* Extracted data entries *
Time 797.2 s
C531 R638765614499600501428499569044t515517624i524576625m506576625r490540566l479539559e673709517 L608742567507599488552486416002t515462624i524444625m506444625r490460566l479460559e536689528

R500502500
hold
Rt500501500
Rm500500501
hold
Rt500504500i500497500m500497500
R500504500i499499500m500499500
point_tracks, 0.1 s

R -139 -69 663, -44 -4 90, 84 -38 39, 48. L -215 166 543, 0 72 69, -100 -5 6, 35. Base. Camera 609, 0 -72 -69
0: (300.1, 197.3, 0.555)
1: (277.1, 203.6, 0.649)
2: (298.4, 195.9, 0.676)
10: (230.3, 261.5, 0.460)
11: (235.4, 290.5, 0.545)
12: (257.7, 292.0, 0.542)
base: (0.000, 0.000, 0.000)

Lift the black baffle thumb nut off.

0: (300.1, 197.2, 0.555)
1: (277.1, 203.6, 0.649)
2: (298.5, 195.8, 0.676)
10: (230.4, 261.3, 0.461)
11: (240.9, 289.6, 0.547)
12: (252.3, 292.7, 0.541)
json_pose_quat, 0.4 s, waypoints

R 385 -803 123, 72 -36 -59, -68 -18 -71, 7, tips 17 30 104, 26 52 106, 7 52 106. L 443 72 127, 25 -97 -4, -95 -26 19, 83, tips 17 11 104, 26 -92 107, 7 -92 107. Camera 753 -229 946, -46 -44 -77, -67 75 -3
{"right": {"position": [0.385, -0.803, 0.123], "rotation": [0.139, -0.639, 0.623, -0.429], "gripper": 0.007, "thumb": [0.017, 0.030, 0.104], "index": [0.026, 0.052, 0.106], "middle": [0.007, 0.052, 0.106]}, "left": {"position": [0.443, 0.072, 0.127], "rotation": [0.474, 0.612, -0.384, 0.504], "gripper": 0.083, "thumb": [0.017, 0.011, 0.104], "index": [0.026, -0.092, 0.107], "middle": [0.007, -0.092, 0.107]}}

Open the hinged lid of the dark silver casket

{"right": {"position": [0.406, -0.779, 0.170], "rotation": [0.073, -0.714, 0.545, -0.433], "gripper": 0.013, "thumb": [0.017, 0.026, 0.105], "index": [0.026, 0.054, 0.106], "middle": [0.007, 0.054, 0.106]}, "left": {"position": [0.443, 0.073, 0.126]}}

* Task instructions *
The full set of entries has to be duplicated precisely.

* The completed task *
Time 797.2 s
C531 R638765614499600501428499569044t515517624i524576625m506576625r490540566l479539559e673709517 L608742567507599488552486416002t515462624i524444625m506444625r490460566l479460559e536689528

R500502500
hold
Rt500501500
Rm500500501
hold
Rt500504500i500497500m500497500
R500504500i499499500m500499500
point_tracks, 0.1 s

R -139 -69 663, -44 -4 90, 84 -38 39, 48. L -215 166 543, 0 72 69, -100 -5 6, 35. Base. Camera 609, 0 -72 -69
0: (300.1, 197.3, 0.555)
1: (277.1, 203.6, 0.649)
2: (298.4, 195.9, 0.676)
10: (230.3, 261.5, 0.460)
11: (235.4, 290.5, 0.545)
12: (257.7, 292.0, 0.542)
base: (0.000, 0.000, 0.000)

Lift the black baffle thumb nut off.

0: (300.1, 197.2, 0.555)
1: (277.1, 203.6, 0.649)
2: (298.5, 195.8, 0.676)
10: (230.4, 261.3, 0.461)
11: (240.9, 289.6, 0.547)
12: (252.3, 292.7, 0.541)
json_pose_quat, 0.4 s, waypoints

R 385 -803 123, 72 -36 -59, -68 -18 -71, 7, tips 17 30 104, 26 52 106, 7 52 106. L 443 72 127, 25 -97 -4, -95 -26 19, 83, tips 17 11 104, 26 -92 107, 7 -92 107. Camera 753 -229 946, -46 -44 -77, -67 75 -3
{"right": {"position": [0.385, -0.803, 0.123], "rotation": [0.139, -0.639, 0.623, -0.429], "gripper": 0.007, "thumb": [0.017, 0.030, 0.104], "index": [0.026, 0.052, 0.106], "middle": [0.007, 0.052, 0.106]}, "left": {"position": [0.443, 0.072, 0.127], "rotation": [0.474, 0.612, -0.384, 0.504], "gripper": 0.083, "thumb": [0.017, 0.011, 0.104], "index": [0.026, -0.092, 0.107], "middle": [0.007, -0.092, 0.107]}}

Open the hinged lid of the dark silver casket

{"right": {"position": [0.406, -0.779, 0.170], "rotation": [0.073, -0.714, 0.545, -0.433], "gripper": 0.013, "thumb": [0.017, 0.026, 0.105], "index": [0.026, 0.054, 0.106], "middle": [0.007, 0.054, 0.106]}, "left": {"position": [0.443, 0.073, 0.126]}}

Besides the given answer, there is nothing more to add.